Published 9 January, 2009 BBC , Gaza , International , Journalism , Justice , Politics , TV , UK , UN Leave a CommentHere are some excerpts of what I wrote during the last few days of the 13 day attack by Israel on Gaza. It’s a basic summary of news reports, official figures, analysis, and my own opinions. I support both the State of Israel and Palestinian Statehood, but this recent conflict shows up one side to have lost rather more humanity than the other. Continue reading ‘The Path to Peace in Gaza?’
Britain’s Parliamentary Democracy is slowly crumbling away
Published 5 December, 2008 Justice , Politics , UK Leave a CommentTags: Britain, Cabinet Office, Clerk of the House, Damian Green, democracy, English Civil War, Gordon Brown, Home Office, Jacqui Smith, Labour, LibDem, Michael Martin, MP, Parliament, Police, Politics, Serjeant at Arms, Speaker, Tory, UK
British MPs have enjoyed what is known as “Parliamentary Privilege” for hundreds of years, since Henry VIII in fact. This has prevented them from being arrested in Parliament, and allowed them free speech immune from prosecution.
It is the job of the Speaker of the House of Commons, and the Serjeant at Arms, to protect and uphold the rules of the Houses of Parliament, and to protect parliamentary privilege. In fact, the English Civil War was started when the King attempted to have five MPs arrested within the House.
On 27th November 2008, it happened again. The police marched in and arrested Tory MP Damian Green, searched his office and took away his computers and disks. Without a warrant.
Unfortunately, it seems we have a rather weak Speaker of the House at the moment, and his Serjeant at Arms seems to have just caved in to whatever the police asked of her. Not only did she not refuse them access, which is her duty as well as her job, she also didn’t ask the Clerk of the House (pdf) for advice on what she or the Police could or could not do, and then she even signed a Consent Form allowing the police entry to the MPs office without any involvement from anyone else.
In such a case as this it would be easy to paint her as the scapegoat in this story, but to my mind it shows more a portrait of the Speaker as a weak man with little control over his underlings, and from his own mouth little knowledge of events that are his responsibility.
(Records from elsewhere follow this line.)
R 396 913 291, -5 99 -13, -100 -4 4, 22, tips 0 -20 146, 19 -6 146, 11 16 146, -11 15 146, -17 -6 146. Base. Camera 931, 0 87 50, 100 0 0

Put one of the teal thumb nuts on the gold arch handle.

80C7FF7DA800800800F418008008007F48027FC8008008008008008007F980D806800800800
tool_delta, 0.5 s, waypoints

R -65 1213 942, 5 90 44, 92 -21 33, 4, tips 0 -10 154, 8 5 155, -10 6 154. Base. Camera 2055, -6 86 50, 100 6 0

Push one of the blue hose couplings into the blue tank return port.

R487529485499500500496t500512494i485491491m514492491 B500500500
He clearly has an iron grip on things.
Meanwhile, Jacqui Smith, Home Office Minister in charge of the Police claimed “ignorance” about the matter, although she did admit in Parliament that the Cabinet Office was involved – and she is of course a member of the Cabinet. The Serjeant at Arms, always previously an ex-Army officer who enforced the rules rigorously but now no more than an office manager who clearly didn’t know the rules and who didn’t request to see a warrant just let them walk past her rather than doing her job of protecting Parliamentary privilege. Scottish Labour MP and Prime Minister Gordon Brown says he has a “great deal of confidence” in fellow Scottish Labour MP and Speaker of the House, Michael Martin.
The Speaker of course has a lot of power over MPs, so you won’t hear many of them slagging the Speaker off. But over his own underlings, clearly he exercises little control at all. For instance, today the Speaker, rather limply, if not exceedingly limply, only managed to squeak out some ineffectual nonsense about he “did not know the Police did not have a warrant…” Clearly he should be more in control of his underlings so they do inform him then.
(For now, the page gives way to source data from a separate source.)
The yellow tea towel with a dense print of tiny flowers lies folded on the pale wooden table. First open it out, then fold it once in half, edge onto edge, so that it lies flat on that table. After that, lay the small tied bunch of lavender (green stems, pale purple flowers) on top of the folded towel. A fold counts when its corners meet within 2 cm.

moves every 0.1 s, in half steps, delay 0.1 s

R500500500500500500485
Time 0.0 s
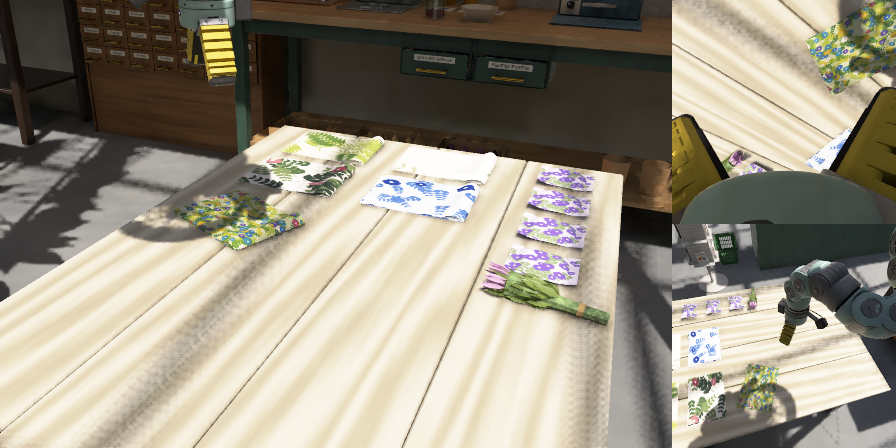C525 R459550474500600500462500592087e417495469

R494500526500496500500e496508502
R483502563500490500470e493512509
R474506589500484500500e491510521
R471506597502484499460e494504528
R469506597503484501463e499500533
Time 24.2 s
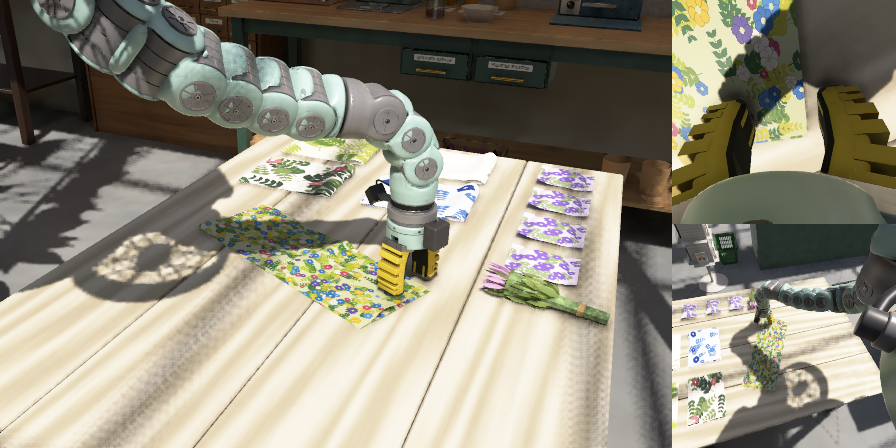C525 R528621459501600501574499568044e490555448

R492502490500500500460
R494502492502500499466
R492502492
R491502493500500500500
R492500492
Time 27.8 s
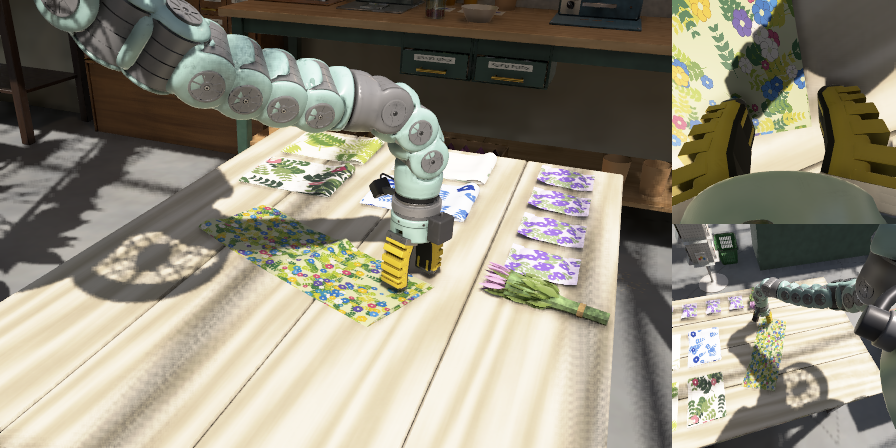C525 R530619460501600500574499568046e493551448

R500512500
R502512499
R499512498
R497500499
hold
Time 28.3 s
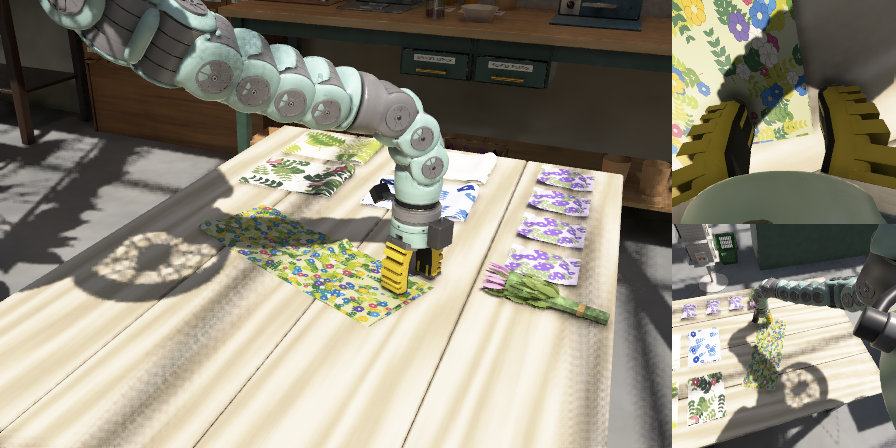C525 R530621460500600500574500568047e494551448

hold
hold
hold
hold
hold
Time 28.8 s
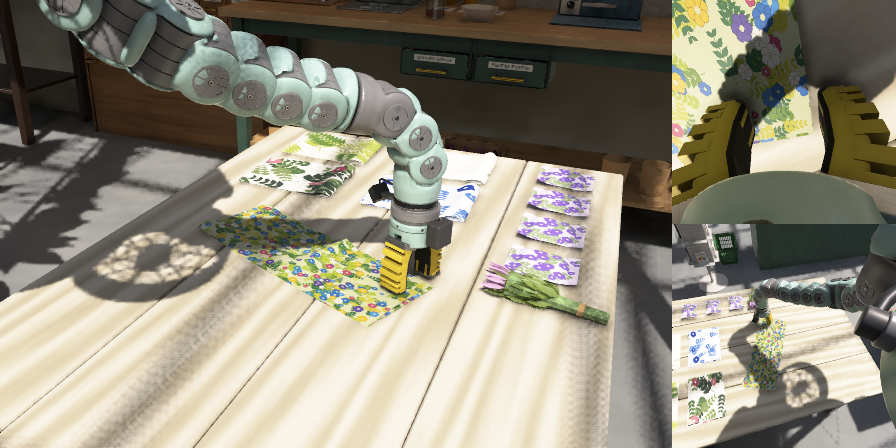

One of the foundation stones of any healthy democracy is adherence to and respect for the rule of law, but it seems even at the the highest levels of British political life, liberties are being taken that affect all our freedoms.
It certainly seems we need more than at anytime a Government which believes in Civil Liberties, rather than one composed of either of today’s two most partisan parties, the Labs or the Cons. Unfortunately, I don’t think the LibDems yet have the ear of the people although they probably do have many of the right ideas.